My latest is up over at the Truman National Security Project’s Doctrine Blog. I’ve posted a few snips below, but be sure to head on over to read the whole thing.
In his 2011 budget, Ryan supported Defense Secretary Robert Gates’s proposal to save $178 billion over five years in reductions and efficiencies, as well as the Obama administration’s plan for a smaller increase in spending, year over year. Ryan’s proposal closely paralleled the President’s request, but in doing so, enflamed some members of his own party. Anticipating the details of the forthcoming proposal, 29 members of the House Armed Services Committee, led by Chairman Buck McKeon, sent a letter to Speaker Boehner requesting a $7 billion increase above the President’s request.
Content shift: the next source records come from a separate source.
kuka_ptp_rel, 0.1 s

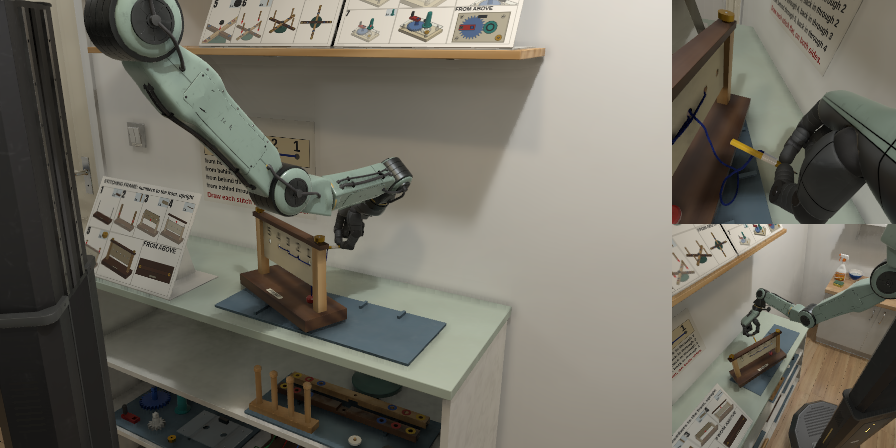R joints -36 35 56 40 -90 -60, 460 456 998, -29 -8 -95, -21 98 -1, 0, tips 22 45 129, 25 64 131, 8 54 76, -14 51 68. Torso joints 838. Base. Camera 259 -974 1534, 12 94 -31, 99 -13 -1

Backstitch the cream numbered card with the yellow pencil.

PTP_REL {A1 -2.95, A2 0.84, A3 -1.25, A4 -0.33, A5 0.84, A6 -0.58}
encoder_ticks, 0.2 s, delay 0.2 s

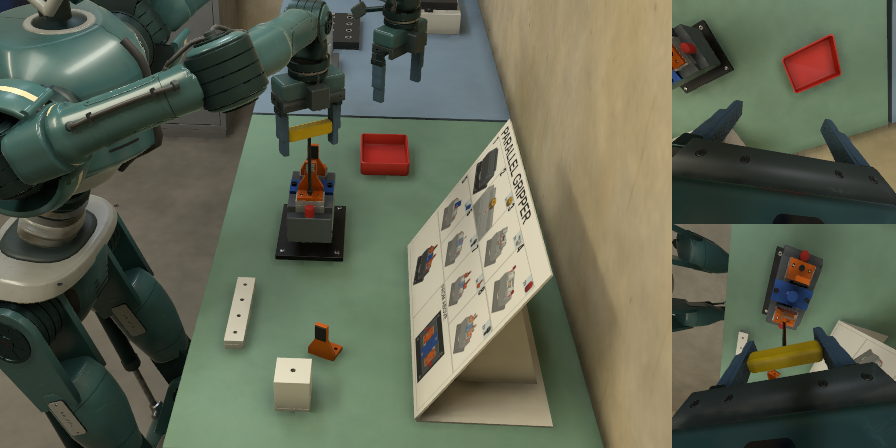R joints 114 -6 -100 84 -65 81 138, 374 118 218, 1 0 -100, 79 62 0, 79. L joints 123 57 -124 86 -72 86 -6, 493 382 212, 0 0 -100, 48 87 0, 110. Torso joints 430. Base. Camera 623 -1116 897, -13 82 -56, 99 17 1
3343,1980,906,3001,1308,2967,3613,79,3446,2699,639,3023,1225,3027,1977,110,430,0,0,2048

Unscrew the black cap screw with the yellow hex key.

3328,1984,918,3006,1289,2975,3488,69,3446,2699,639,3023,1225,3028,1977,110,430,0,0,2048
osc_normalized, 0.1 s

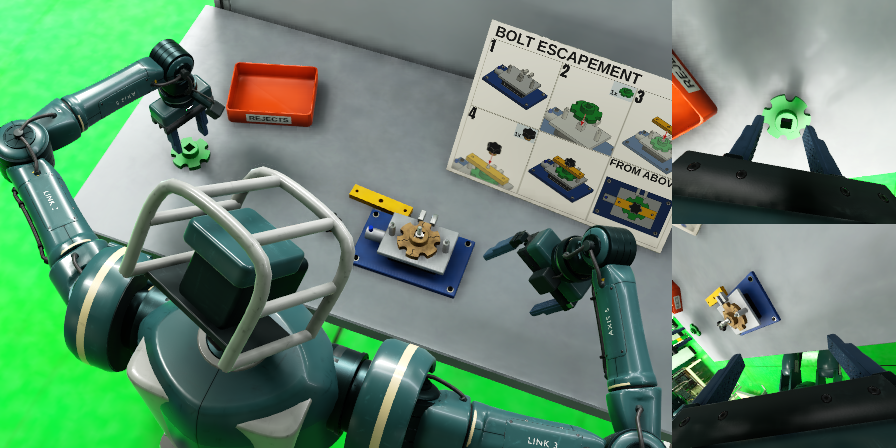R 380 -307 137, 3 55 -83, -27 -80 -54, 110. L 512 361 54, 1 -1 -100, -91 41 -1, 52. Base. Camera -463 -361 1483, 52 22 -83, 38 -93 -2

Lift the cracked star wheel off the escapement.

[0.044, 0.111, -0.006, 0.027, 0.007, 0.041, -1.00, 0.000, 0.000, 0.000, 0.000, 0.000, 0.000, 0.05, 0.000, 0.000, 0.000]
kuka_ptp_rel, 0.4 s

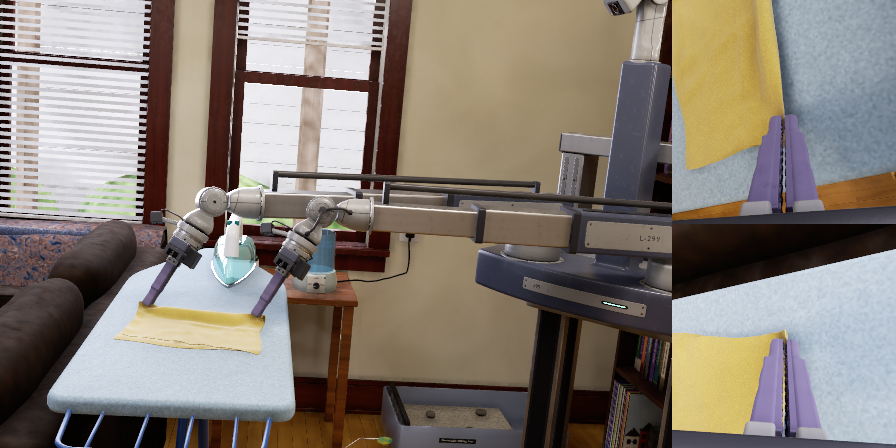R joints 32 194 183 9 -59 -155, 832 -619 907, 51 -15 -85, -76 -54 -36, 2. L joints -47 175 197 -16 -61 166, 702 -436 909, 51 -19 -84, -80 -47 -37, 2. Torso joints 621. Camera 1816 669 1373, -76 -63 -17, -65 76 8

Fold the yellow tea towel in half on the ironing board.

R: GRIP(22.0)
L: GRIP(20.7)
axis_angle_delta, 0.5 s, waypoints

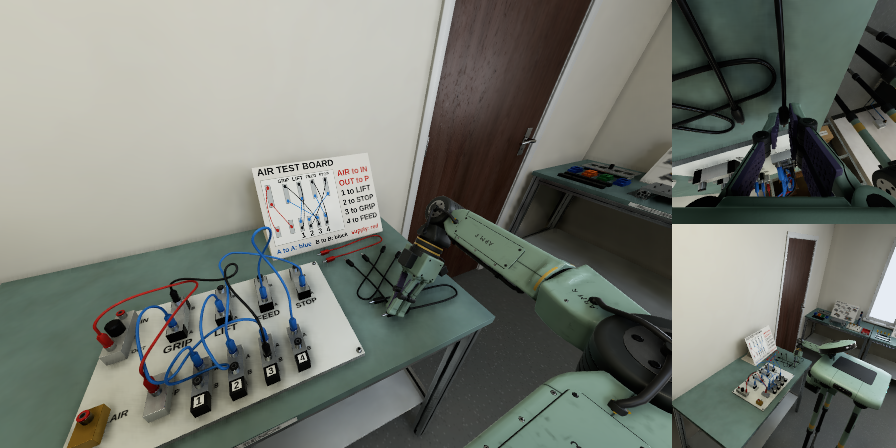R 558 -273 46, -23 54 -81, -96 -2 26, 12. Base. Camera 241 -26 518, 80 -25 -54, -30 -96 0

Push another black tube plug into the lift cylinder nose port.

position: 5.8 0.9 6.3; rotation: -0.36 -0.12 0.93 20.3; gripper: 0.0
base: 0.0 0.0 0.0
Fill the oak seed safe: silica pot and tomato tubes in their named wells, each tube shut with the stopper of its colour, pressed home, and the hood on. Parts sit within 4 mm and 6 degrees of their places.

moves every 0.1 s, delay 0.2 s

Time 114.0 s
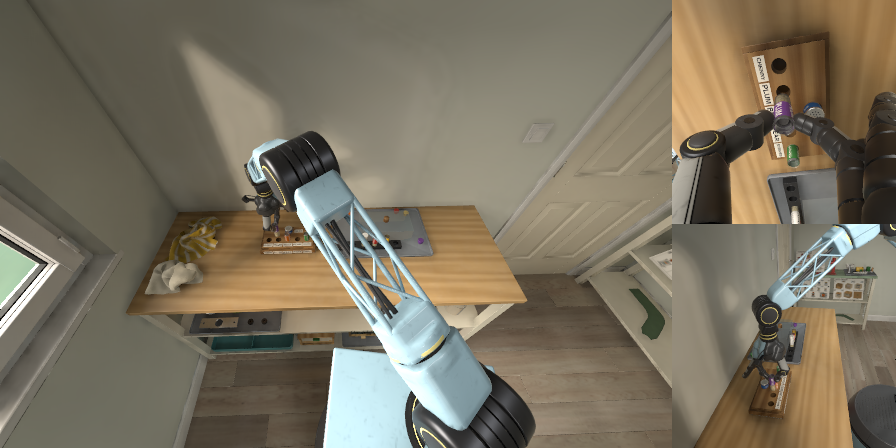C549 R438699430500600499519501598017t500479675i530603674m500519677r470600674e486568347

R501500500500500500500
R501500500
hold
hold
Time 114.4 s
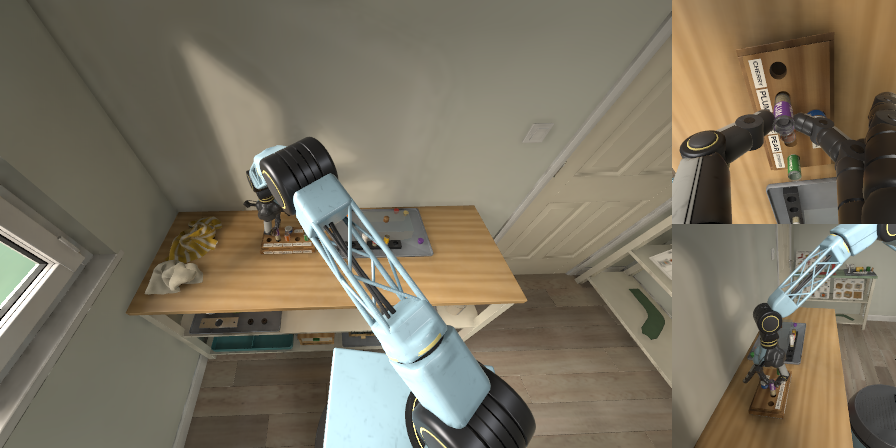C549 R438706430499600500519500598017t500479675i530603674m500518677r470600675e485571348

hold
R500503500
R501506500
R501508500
In contrast, Ryan’s 2012 budget outlines a military that knows no bounds.
[snip]
In a time of increasingly dangerous economic pressure, the Pentagon needs a forward-looking, balanced defense strategy optimized for 21st-century threats, but there is no evidence that Ryan’s 2012 budget is based on anything more than the Republican preference for higher defense spending at the expense of other priorities. Ryan’s budget slashes the very tools we need to make us strong and applies arbitrary increases that ignore the realities of modern war.
[snip]
Romney’s answer to concerns over his running mate’s discrepancies is that his own budget plan will take precedence, but according to the Boston Globe, “Romney’s solution [defense budget plan] is one of the most far-ranging, expensive, and perhaps least understood of his campaign.” Romney would commit at least 4 percent of the nation’s gross domestic product, without regard to strategy, to base defense spending that does not include the wars. That’s about 61 percent more over a decade than we spend now, and considerably more than Ryan himself has ever proposed. When Romney’s reason for the increase was evaluated by the Pulitzer-winning fact check website, Politifact, the argument was given its lowest truth-o-meter rating: “pants on fire.”